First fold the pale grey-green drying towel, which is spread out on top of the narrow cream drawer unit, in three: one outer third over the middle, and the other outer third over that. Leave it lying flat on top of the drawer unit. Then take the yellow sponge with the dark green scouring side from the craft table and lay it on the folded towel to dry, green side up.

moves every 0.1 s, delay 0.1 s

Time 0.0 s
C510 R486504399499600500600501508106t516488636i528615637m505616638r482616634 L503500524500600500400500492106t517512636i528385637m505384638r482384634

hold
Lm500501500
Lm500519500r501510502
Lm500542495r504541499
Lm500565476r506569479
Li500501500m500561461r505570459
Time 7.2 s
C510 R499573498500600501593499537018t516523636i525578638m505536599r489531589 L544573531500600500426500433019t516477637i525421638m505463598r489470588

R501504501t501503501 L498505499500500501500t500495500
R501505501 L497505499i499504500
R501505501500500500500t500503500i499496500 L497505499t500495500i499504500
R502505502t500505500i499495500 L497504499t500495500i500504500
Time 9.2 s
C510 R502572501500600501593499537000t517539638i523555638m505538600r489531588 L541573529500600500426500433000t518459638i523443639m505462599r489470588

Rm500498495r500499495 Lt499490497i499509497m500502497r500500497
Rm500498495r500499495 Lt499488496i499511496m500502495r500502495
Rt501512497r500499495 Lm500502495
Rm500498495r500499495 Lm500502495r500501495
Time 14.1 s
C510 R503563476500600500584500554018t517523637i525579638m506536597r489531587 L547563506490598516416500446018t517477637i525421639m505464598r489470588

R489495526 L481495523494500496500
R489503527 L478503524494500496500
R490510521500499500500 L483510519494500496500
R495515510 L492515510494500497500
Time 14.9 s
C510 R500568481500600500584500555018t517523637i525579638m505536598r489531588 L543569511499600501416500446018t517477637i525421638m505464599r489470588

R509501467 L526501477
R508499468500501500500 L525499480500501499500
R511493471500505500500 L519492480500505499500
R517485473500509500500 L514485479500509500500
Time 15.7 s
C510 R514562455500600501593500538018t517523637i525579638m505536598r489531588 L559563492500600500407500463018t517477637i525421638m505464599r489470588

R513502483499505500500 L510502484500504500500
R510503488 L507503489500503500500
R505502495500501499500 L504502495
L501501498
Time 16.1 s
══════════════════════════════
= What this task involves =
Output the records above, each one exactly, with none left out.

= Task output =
First fold the pale grey-green drying towel, which is spread out on top of the narrow cream drawer unit, in three: one outer third over the middle, and the other outer third over that. Leave it lying flat on top of the drawer unit. Then take the yellow sponge with the dark green scouring side from the craft table and lay it on the folded towel to dry, green side up.

moves every 0.1 s, delay 0.1 s

Time 0.0 s
C510 R486504399499600500600501508106t516488636i528615637m505616638r482616634 L503500524500600500400500492106t517512636i528385637m505384638r482384634

hold
Lm500501500
Lm500519500r501510502
Lm500542495r504541499
Lm500565476r506569479
Li500501500m500561461r505570459
Time 7.2 s
C510 R499573498500600501593499537018t516523636i525578638m505536599r489531589 L544573531500600500426500433019t516477637i525421638m505463598r489470588

R501504501t501503501 L498505499500500501500t500495500
R501505501 L497505499i499504500
R501505501500500500500t500503500i499496500 L497505499t500495500i499504500
R502505502t500505500i499495500 L497504499t500495500i500504500
Time 9.2 s
C510 R502572501500600501593499537000t517539638i523555638m505538600r489531588 L541573529500600500426500433000t518459638i523443639m505462599r489470588

Rm500498495r500499495 Lt499490497i499509497m500502497r500500497
Rm500498495r500499495 Lt499488496i499511496m500502495r500502495
Rt501512497r500499495 Lm500502495
Rm500498495r500499495 Lm500502495r500501495
Time 14.1 s
C510 R503563476500600500584500554018t517523637i525579638m506536597r489531587 L547563506490598516416500446018t517477637i525421639m505464598r489470588

R489495526 L481495523494500496500
R489503527 L478503524494500496500
R490510521500499500500 L483510519494500496500
R495515510 L492515510494500497500
Time 14.9 s
C510 R500568481500600500584500555018t517523637i525579638m505536598r489531588 L543569511499600501416500446018t517477637i525421638m505464599r489470588

R509501467 L526501477
R508499468500501500500 L525499480500501499500
R511493471500505500500 L519492480500505499500
R517485473500509500500 L514485479500509500500
Time 15.7 s
C510 R514562455500600501593500538018t517523637i525579638m505536598r489531588 L559563492500600500407500463018t517477637i525421638m505464599r489470588

R513502483499505500500 L510502484500504500500
R510503488 L507503489500503500500
R505502495500501499500 L504502495
L501501498
Time 16.1 s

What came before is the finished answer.